The data part is composed of zero or more block data and zero or one main data, which correspond to the XLogRecordBlockHeader(s) and to the XLogRecordDataHeader, respectively.

WAL compression

In versions 9.5 or later, full-page images within XLOG records can be compressed using the LZ compression method by setting the parameter wal_compression = enable. In that case, the XLogRecordBlockCompressHeader structure will be added.

This feature has two advantages and one disadvantage. The advantages are reducing the I/O cost for writing records and suppressing the consumption of WAL segment files. The disadvantage is consuming much CPU resource to compress.

Fig. 9.10. Examples of XLOG records (versions 9.5 or later).

Some specific examples are shown below, as in the previous subsection.

9.4.3.1. Backup Block

The backup block created by an INSERT statement is shown in Fig. 9.10(a). It is composed of four data structures and one data object:

  1. the XLogRecord structure (header-portion).
  2. the XLogRecordBlockHeader structure, including one LogRecordBlockImageHeader structure.
  3. the XLogRecordDataHeaderShort structure.
  4. a backup block (block data).
  5. the xl_heap_insert structure (main data).

The XLogRecordBlockHeader structure contains the variables to identify the block in the database cluster (the relfilenode, the fork number, and the block number). The XLogRecordImageHeader structure contains the length of this block and offset number. (These two header structures together can store the same data as the BkBlock structure used until version 9.4.)

The XLogRecordDataHeaderShort structure stores the length of the xl_heap_insert structure, which is the main data of the record. (See below.)

Info

The main data of an XLOG record that contains a full-page image is not used except in some special cases, such as logical decoding and speculative insertions. It is ignored when the record is replayed, making it redundant data. This may be improved in the future.

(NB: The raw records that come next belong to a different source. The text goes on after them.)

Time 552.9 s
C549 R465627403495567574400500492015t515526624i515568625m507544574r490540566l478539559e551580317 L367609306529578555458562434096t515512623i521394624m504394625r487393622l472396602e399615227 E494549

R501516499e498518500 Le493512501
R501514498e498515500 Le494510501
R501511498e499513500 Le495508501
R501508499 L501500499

In addition, the main data of backup block records depends on the statements that create them. For example, an UPDATE statement appends xl_heap_lock or xl_heap_updated.

9.4.3.2. Non-Backup Block

Next, I will describe the non-backup block record created by the INSERT statement (see Fig. 9.10(b)). It is composed of four data structures and one data object:

  1. the XLogRecord structure (header-portion).
  2. the XLogRecordBlockHeader structure.
  3. the XLogRecordDataHeaderShort structure.
  4. an inserted tuple (to be exact, a xl_heap_header structure and an inserted data entire).
  5. the xl_heap_insert structure (main data).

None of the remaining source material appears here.